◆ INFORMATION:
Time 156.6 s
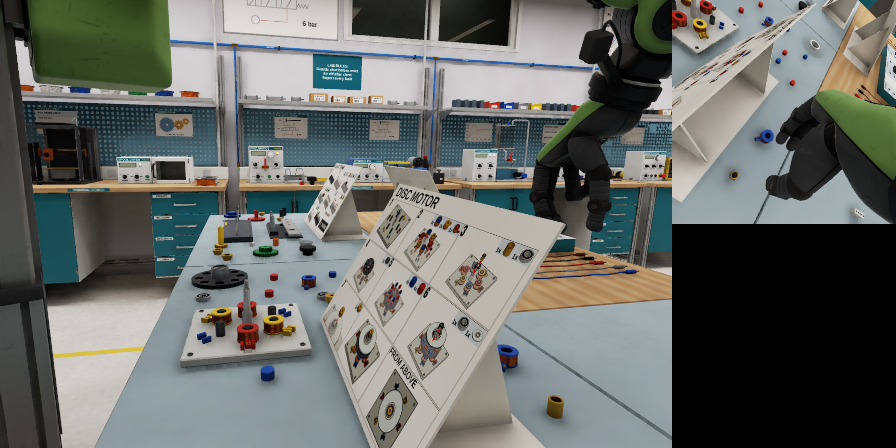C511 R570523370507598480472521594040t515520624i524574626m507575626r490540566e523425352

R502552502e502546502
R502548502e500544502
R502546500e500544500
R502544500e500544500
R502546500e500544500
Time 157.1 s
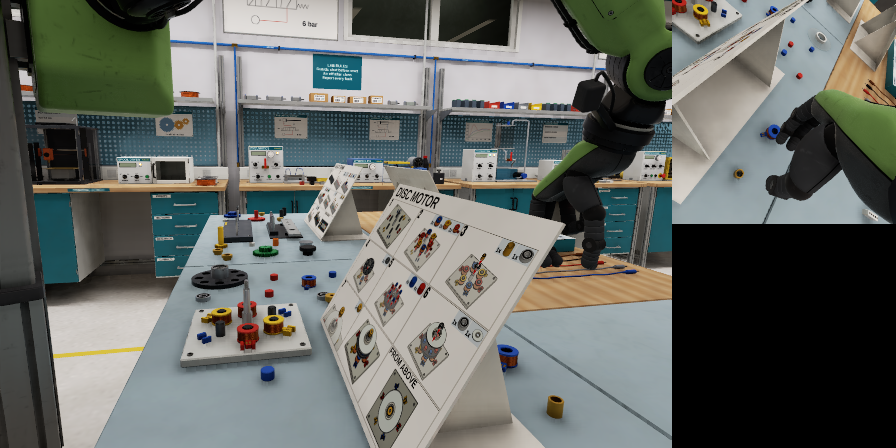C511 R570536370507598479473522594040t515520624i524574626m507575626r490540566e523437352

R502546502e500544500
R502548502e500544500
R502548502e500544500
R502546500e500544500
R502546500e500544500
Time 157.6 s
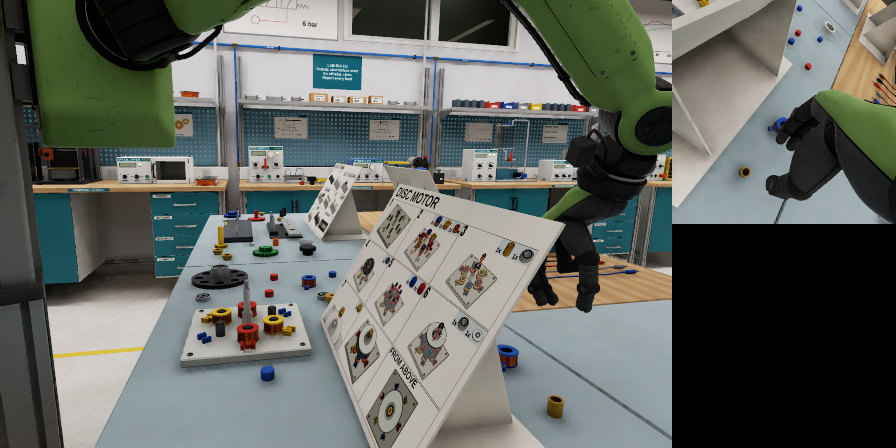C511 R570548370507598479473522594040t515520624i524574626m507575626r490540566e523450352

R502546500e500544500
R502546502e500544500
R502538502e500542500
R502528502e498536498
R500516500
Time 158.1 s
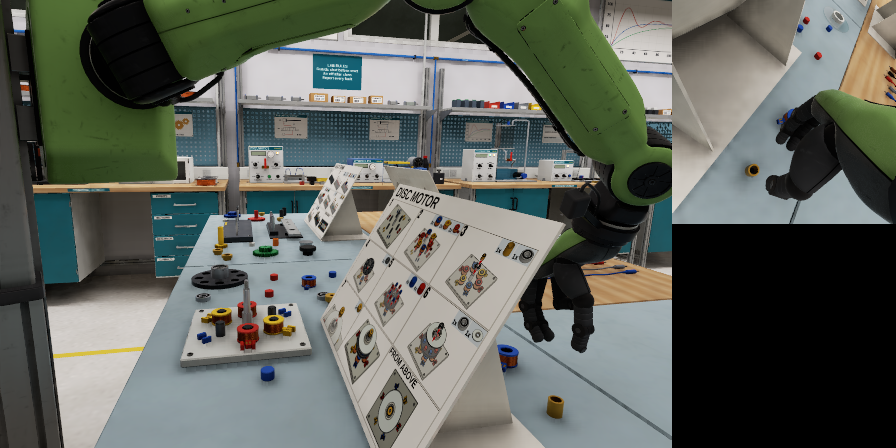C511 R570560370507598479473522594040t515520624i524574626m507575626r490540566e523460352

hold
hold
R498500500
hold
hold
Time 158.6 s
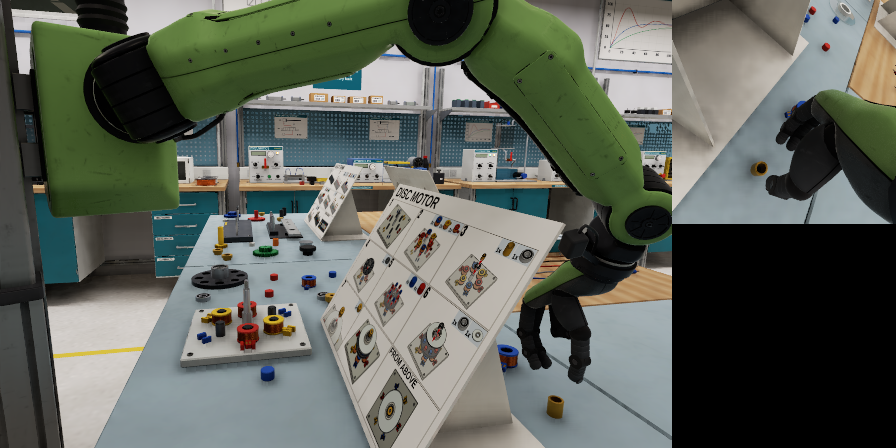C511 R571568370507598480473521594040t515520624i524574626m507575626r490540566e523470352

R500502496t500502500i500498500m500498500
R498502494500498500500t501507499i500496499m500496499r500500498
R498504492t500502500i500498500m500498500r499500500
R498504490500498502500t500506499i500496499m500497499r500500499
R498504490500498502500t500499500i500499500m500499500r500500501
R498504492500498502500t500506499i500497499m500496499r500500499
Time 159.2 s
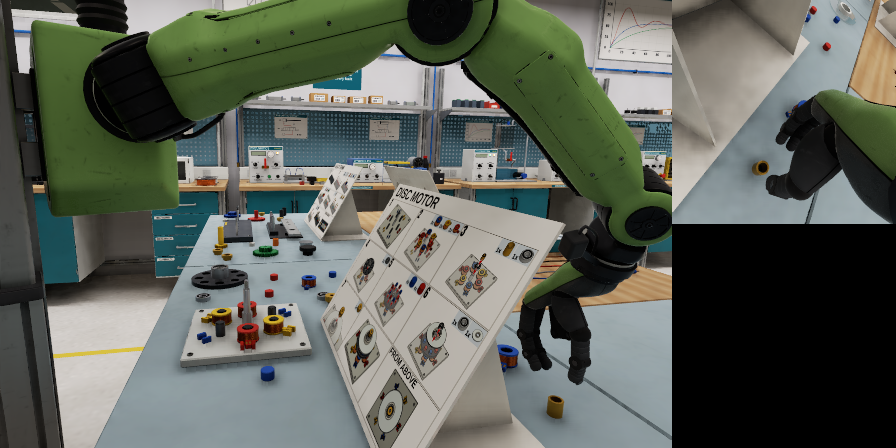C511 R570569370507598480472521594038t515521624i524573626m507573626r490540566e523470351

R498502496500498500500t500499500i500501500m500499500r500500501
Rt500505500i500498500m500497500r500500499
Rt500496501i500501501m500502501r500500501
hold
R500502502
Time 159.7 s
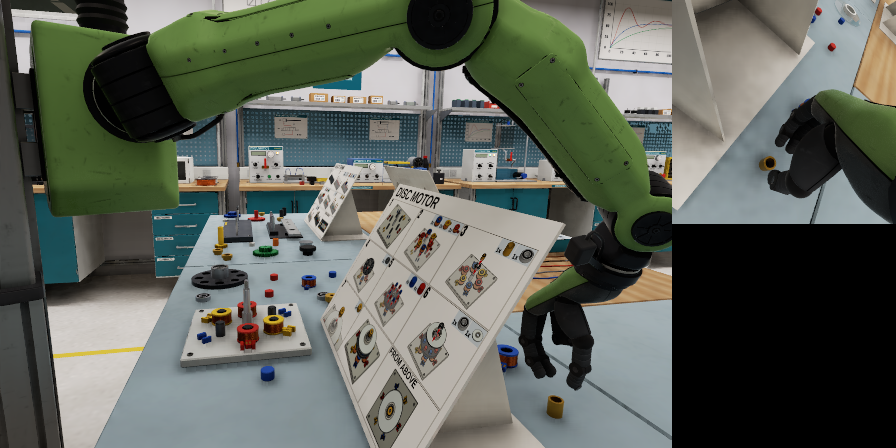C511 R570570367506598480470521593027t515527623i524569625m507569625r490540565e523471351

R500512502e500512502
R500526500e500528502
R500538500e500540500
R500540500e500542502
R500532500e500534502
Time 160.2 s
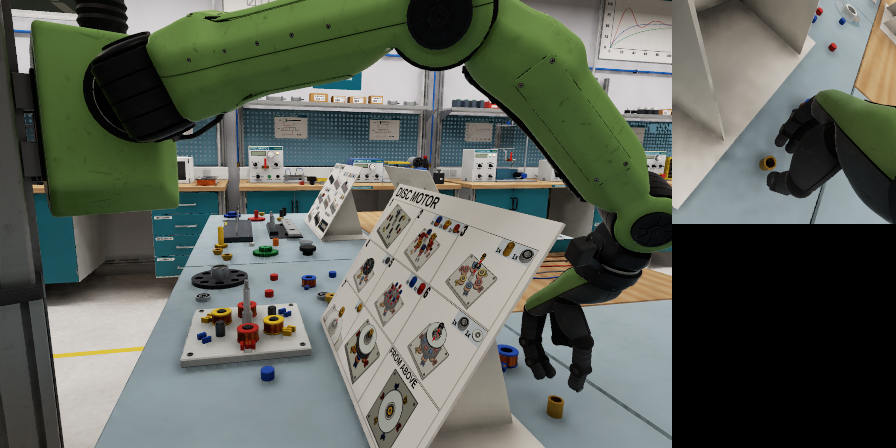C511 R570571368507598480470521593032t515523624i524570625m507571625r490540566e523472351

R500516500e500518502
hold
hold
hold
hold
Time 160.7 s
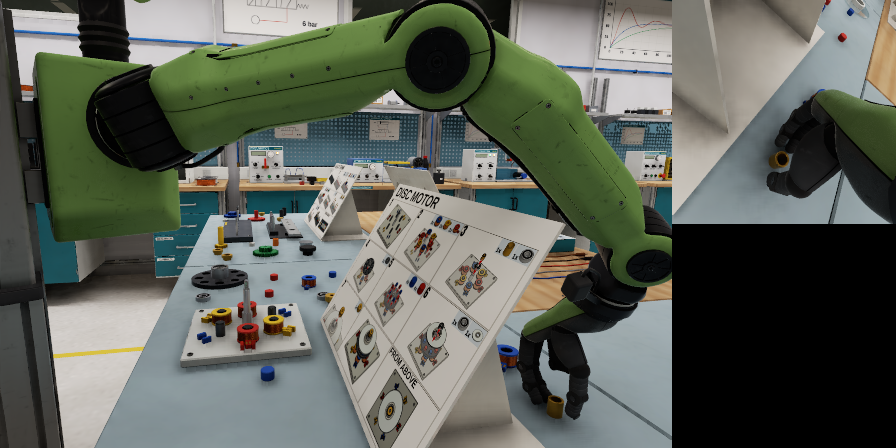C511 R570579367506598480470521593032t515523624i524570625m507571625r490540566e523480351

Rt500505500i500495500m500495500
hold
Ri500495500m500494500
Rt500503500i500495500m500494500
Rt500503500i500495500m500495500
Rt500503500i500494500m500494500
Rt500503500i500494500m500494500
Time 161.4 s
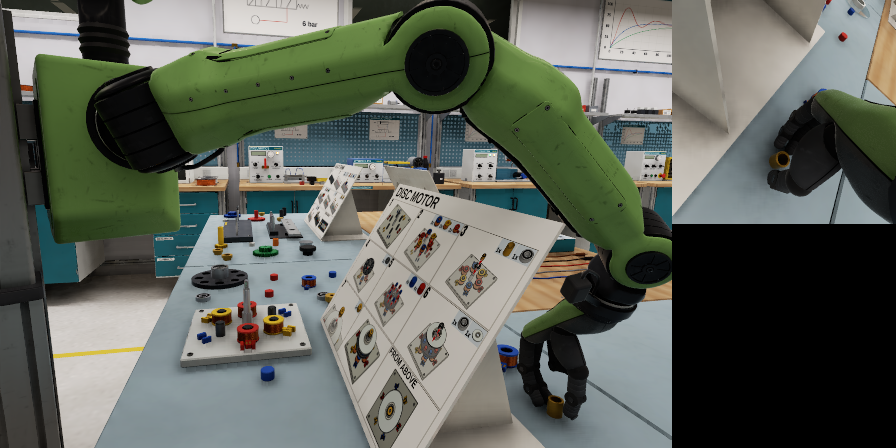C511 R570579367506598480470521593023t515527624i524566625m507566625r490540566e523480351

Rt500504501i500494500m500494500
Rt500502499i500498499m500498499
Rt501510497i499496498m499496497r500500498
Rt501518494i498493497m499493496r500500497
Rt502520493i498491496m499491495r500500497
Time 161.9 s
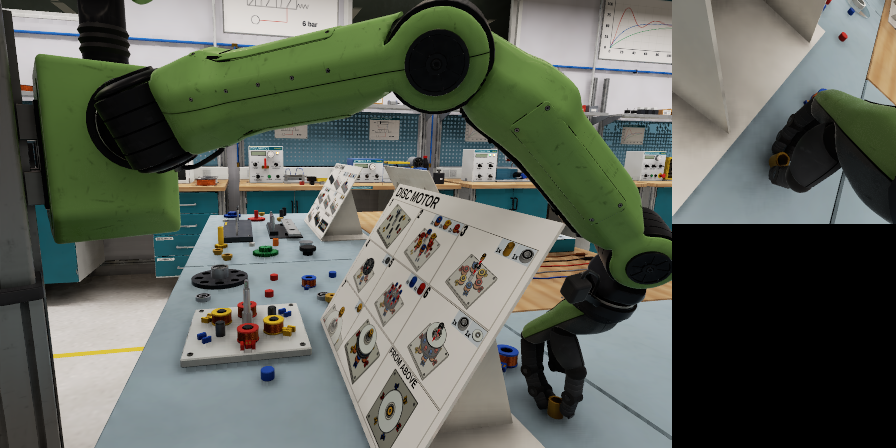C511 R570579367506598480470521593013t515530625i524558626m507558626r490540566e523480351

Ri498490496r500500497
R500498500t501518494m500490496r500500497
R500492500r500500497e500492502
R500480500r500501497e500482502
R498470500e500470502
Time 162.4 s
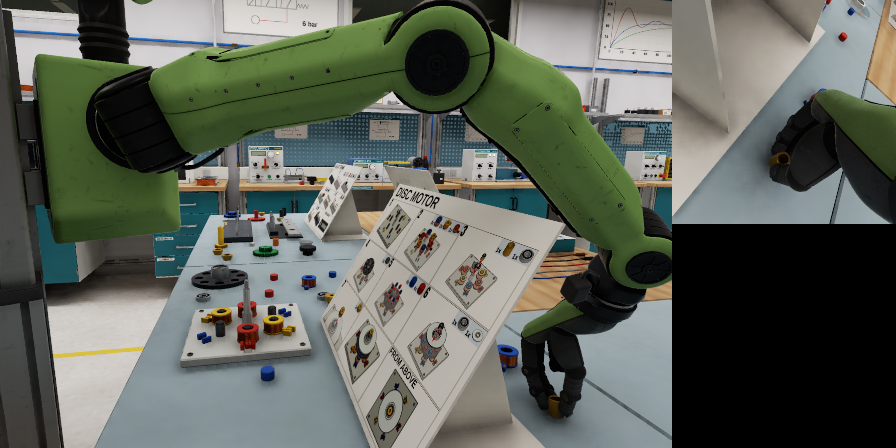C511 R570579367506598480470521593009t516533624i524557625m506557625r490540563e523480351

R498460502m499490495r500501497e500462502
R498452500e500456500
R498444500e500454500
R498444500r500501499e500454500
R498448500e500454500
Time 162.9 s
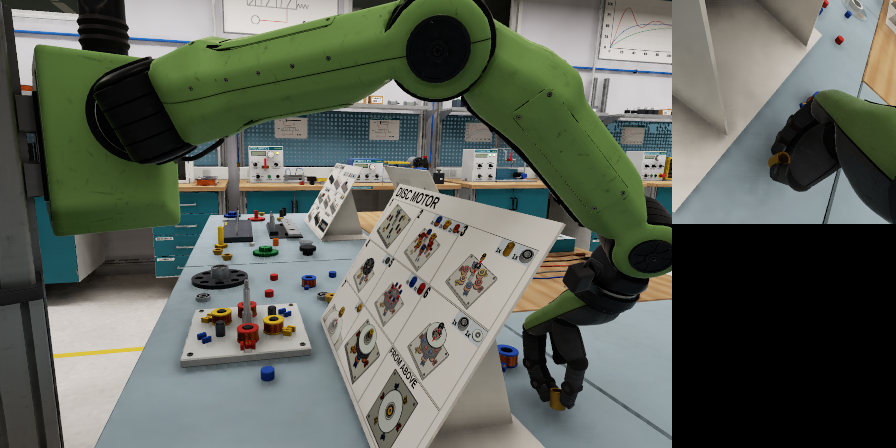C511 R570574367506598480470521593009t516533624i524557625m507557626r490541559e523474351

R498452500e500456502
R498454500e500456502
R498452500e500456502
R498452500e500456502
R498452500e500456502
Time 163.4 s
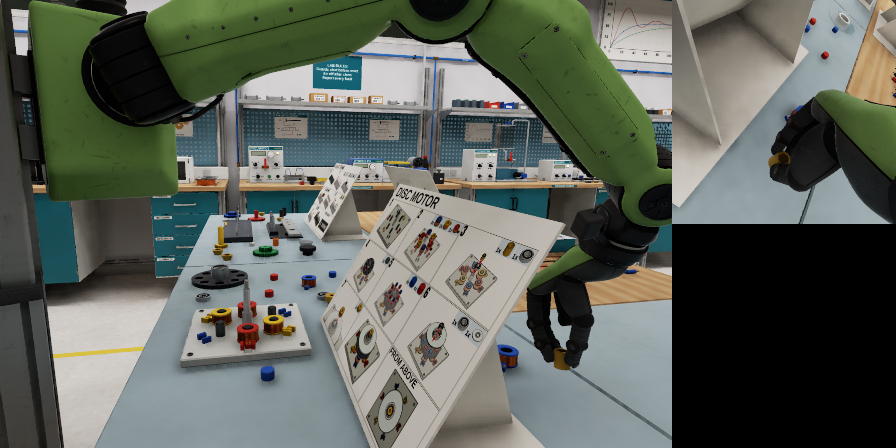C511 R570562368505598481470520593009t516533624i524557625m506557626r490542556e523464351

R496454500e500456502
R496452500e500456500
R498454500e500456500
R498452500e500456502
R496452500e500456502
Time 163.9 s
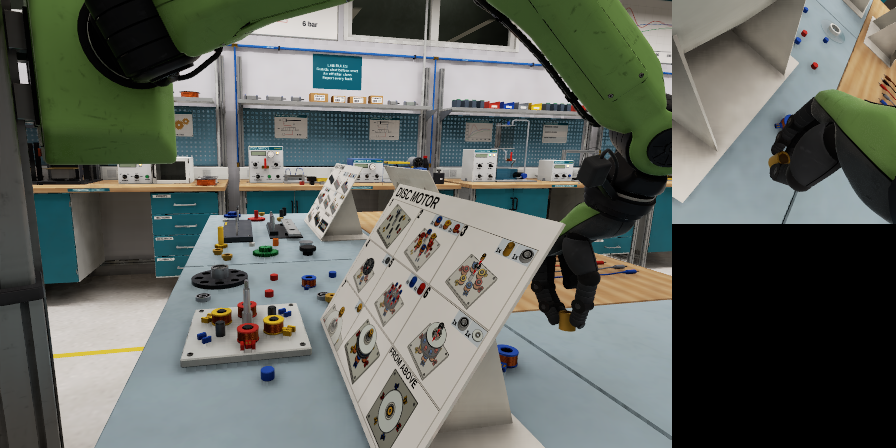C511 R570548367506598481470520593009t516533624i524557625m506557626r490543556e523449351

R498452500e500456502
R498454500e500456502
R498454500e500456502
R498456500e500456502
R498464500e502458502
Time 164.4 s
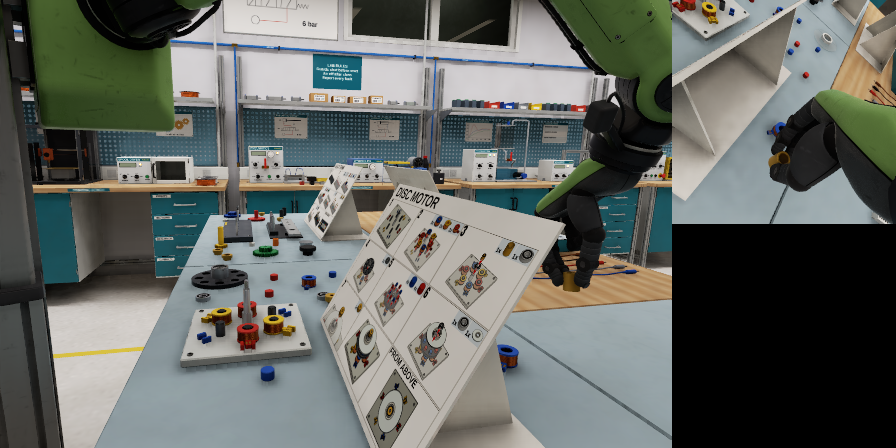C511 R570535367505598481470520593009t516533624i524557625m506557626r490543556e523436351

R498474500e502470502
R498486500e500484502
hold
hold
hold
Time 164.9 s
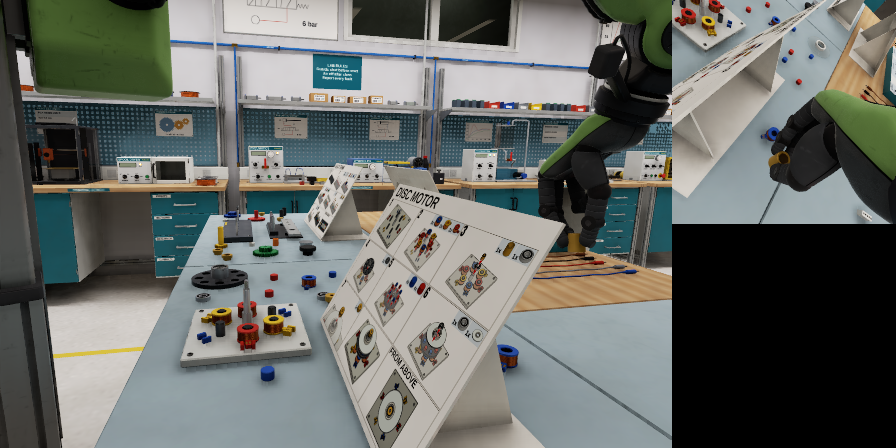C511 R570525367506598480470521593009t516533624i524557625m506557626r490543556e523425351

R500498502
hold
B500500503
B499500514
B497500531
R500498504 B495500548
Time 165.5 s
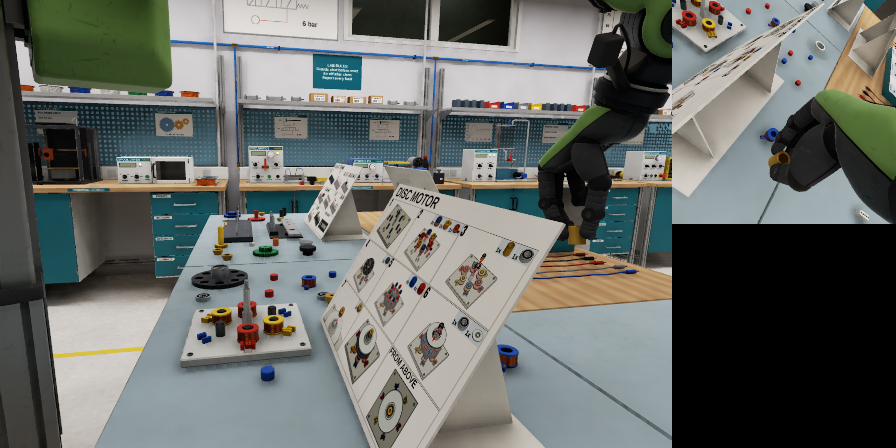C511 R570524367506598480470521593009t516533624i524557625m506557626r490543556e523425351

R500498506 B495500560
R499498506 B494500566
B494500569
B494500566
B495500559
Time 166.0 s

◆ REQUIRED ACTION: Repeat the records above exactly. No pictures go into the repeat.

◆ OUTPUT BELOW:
Time 156.6 s
C511 R570523370507598480472521594040t515520624i524574626m507575626r490540566e523425352

R502552502e502546502
R502548502e500544502
R502546500e500544500
R502544500e500544500
R502546500e500544500
Time 157.1 s
C511 R570536370507598479473522594040t515520624i524574626m507575626r490540566e523437352

R502546502e500544500
R502548502e500544500
R502548502e500544500
R502546500e500544500
R502546500e500544500
Time 157.6 s
C511 R570548370507598479473522594040t515520624i524574626m507575626r490540566e523450352

R502546500e500544500
R502546502e500544500
R502538502e500542500
R502528502e498536498
R500516500
Time 158.1 s
C511 R570560370507598479473522594040t515520624i524574626m507575626r490540566e523460352

hold
hold
R498500500
hold
hold
Time 158.6 s
C511 R571568370507598480473521594040t515520624i524574626m507575626r490540566e523470352

R500502496t500502500i500498500m500498500
R498502494500498500500t501507499i500496499m500496499r500500498
R498504492t500502500i500498500m500498500r499500500
R498504490500498502500t500506499i500496499m500497499r500500499
R498504490500498502500t500499500i500499500m500499500r500500501
R498504492500498502500t500506499i500497499m500496499r500500499
Time 159.2 s
C511 R570569370507598480472521594038t515521624i524573626m507573626r490540566e523470351

R498502496500498500500t500499500i500501500m500499500r500500501
Rt500505500i500498500m500497500r500500499
Rt500496501i500501501m500502501r500500501
hold
R500502502
Time 159.7 s
C511 R570570367506598480470521593027t515527623i524569625m507569625r490540565e523471351

R500512502e500512502
R500526500e500528502
R500538500e500540500
R500540500e500542502
R500532500e500534502
Time 160.2 s
C511 R570571368507598480470521593032t515523624i524570625m507571625r490540566e523472351

R500516500e500518502
hold
hold
hold
hold
Time 160.7 s
C511 R570579367506598480470521593032t515523624i524570625m507571625r490540566e523480351

Rt500505500i500495500m500495500
hold
Ri500495500m500494500
Rt500503500i500495500m500494500
Rt500503500i500495500m500495500
Rt500503500i500494500m500494500
Rt500503500i500494500m500494500
Time 161.4 s
C511 R570579367506598480470521593023t515527624i524566625m507566625r490540566e523480351

Rt500504501i500494500m500494500
Rt500502499i500498499m500498499
Rt501510497i499496498m499496497r500500498
Rt501518494i498493497m499493496r500500497
Rt502520493i498491496m499491495r500500497
Time 161.9 s
C511 R570579367506598480470521593013t515530625i524558626m507558626r490540566e523480351

Ri498490496r500500497
R500498500t501518494m500490496r500500497
R500492500r500500497e500492502
R500480500r500501497e500482502
R498470500e500470502
Time 162.4 s
C511 R570579367506598480470521593009t516533624i524557625m506557625r490540563e523480351

R498460502m499490495r500501497e500462502
R498452500e500456500
R498444500e500454500
R498444500r500501499e500454500
R498448500e500454500
Time 162.9 s
C511 R570574367506598480470521593009t516533624i524557625m507557626r490541559e523474351

R498452500e500456502
R498454500e500456502
R498452500e500456502
R498452500e500456502
R498452500e500456502
Time 163.4 s
C511 R570562368505598481470520593009t516533624i524557625m506557626r490542556e523464351

R496454500e500456502
R496452500e500456500
R498454500e500456500
R498452500e500456502
R496452500e500456502
Time 163.9 s
C511 R570548367506598481470520593009t516533624i524557625m506557626r490543556e523449351

R498452500e500456502
R498454500e500456502
R498454500e500456502
R498456500e500456502
R498464500e502458502
Time 164.4 s
C511 R570535367505598481470520593009t516533624i524557625m506557626r490543556e523436351

R498474500e502470502
R498486500e500484502
hold
hold
hold
Time 164.9 s
C511 R570525367506598480470521593009t516533624i524557625m506557626r490543556e523425351

R500498502
hold
B500500503
B499500514
B497500531
R500498504 B495500548
Time 165.5 s
C511 R570524367506598480470521593009t516533624i524557625m506557626r490543556e523425351

R500498506 B495500560
R499498506 B494500566
B494500569
B494500566
B495500559
Time 166.0 s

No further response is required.